The notification dealing with advance licences says that imported goods can be transferred to any other unit of the licence holder only after discharge of export obligation and redemption of bond furnished to the Customs at the time of duty-free imports.
 
This is as good as making the provision unavailable as the Customs rarely bother to redeem bonds or even release bank guarantees.
 
The DGFT has called for a review of standard input output norms (Sion) for about 50 items, in response to the pressures from the finance ministry that the norms allow more duty-free imports under advance licences than necessary.
 
This is a good beginning and the DGFT should progressively subject more Sion entries to closer scrutiny. Many norms are fixed very liberally in exchange for hefty bribes. The DGFT should also simultaneously provide for a credible mechanism whereby exporters can appeal effectively against decisions to not grant Sion as demanded by the exporters.
 
The DGFT now wants the exporters to submit extracts of the imported raw material consumption registers before granting export obligation discharge certificates against advance licenses.
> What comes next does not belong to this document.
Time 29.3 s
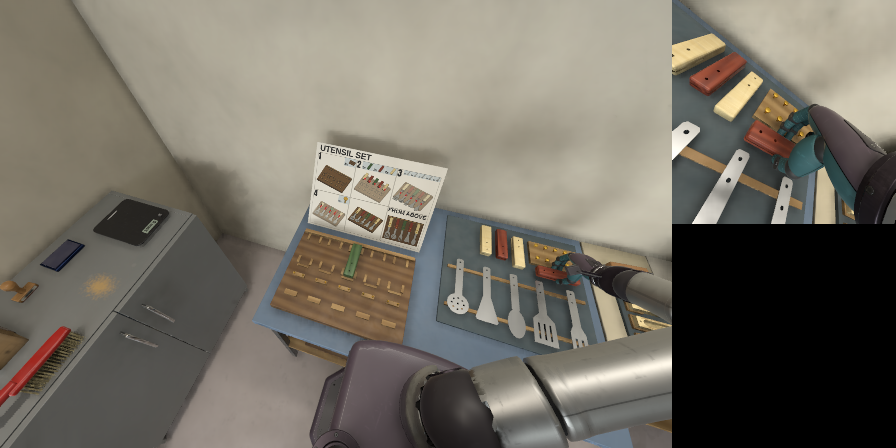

He wants his offices to check whether duty-free materials have been used in export production as per Sion.
 
Although the intention behind the directive is to monitor proper use of the duty-free materials, most exporters will not be able to submit extracts from the consumption registers simply because they do not maintain the consumption records in the prescribed format.
 
It would be better if the DGFT withdraws the instructions. Selective verification of records maintained at the exporters' premises would be a better option.